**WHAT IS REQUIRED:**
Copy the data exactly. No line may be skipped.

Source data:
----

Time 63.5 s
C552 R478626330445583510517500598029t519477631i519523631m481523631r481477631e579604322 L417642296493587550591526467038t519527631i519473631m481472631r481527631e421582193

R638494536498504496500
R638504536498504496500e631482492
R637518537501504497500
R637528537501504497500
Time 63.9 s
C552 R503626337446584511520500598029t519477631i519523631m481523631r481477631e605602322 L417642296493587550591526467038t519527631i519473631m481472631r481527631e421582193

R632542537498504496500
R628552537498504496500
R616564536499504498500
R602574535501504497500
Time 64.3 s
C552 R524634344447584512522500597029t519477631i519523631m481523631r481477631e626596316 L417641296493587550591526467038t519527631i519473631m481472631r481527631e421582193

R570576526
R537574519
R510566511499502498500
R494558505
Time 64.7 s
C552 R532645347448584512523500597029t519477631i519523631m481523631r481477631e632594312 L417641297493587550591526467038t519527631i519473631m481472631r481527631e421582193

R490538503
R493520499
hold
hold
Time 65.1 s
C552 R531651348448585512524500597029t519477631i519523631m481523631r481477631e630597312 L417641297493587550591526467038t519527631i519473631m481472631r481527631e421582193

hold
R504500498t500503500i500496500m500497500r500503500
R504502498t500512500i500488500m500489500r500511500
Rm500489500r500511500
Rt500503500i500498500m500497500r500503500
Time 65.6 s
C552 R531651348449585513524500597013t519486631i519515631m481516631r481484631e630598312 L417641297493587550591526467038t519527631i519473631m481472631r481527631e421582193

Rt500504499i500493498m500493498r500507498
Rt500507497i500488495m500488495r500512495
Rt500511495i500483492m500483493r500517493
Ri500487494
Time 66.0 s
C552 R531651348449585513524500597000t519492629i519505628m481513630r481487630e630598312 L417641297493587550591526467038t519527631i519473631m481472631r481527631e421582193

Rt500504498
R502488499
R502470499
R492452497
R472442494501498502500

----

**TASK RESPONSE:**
Time 63.5 s
C552 R478626330445583510517500598029t519477631i519523631m481523631r481477631e579604322 L417642296493587550591526467038t519527631i519473631m481472631r481527631e421582193

R638494536498504496500
R638504536498504496500e631482492
R637518537501504497500
R637528537501504497500
Time 63.9 s
C552 R503626337446584511520500598029t519477631i519523631m481523631r481477631e605602322 L417642296493587550591526467038t519527631i519473631m481472631r481527631e421582193

R632542537498504496500
R628552537498504496500
R616564536499504498500
R602574535501504497500
Time 64.3 s
C552 R524634344447584512522500597029t519477631i519523631m481523631r481477631e626596316 L417641296493587550591526467038t519527631i519473631m481472631r481527631e421582193

R570576526
R537574519
R510566511499502498500
R494558505
Time 64.7 s
C552 R532645347448584512523500597029t519477631i519523631m481523631r481477631e632594312 L417641297493587550591526467038t519527631i519473631m481472631r481527631e421582193

R490538503
R493520499
hold
hold
Time 65.1 s
C552 R531651348448585512524500597029t519477631i519523631m481523631r481477631e630597312 L417641297493587550591526467038t519527631i519473631m481472631r481527631e421582193

hold
R504500498t500503500i500496500m500497500r500503500
R504502498t500512500i500488500m500489500r500511500
Rm500489500r500511500
Rt500503500i500498500m500497500r500503500
Time 65.6 s
C552 R531651348449585513524500597013t519486631i519515631m481516631r481484631e630598312 L417641297493587550591526467038t519527631i519473631m481472631r481527631e421582193

Rt500504499i500493498m500493498r500507498
Rt500507497i500488495m500488495r500512495
Rt500511495i500483492m500483493r500517493
Ri500487494
Time 66.0 s
C552 R531651348449585513524500597000t519492629i519505628m481513630r481487630e630598312 L417641297493587550591526467038t519527631i519473631m481472631r481527631e421582193

Rt500504498
R502488499
R502470499
R492452497
R472442494501498502500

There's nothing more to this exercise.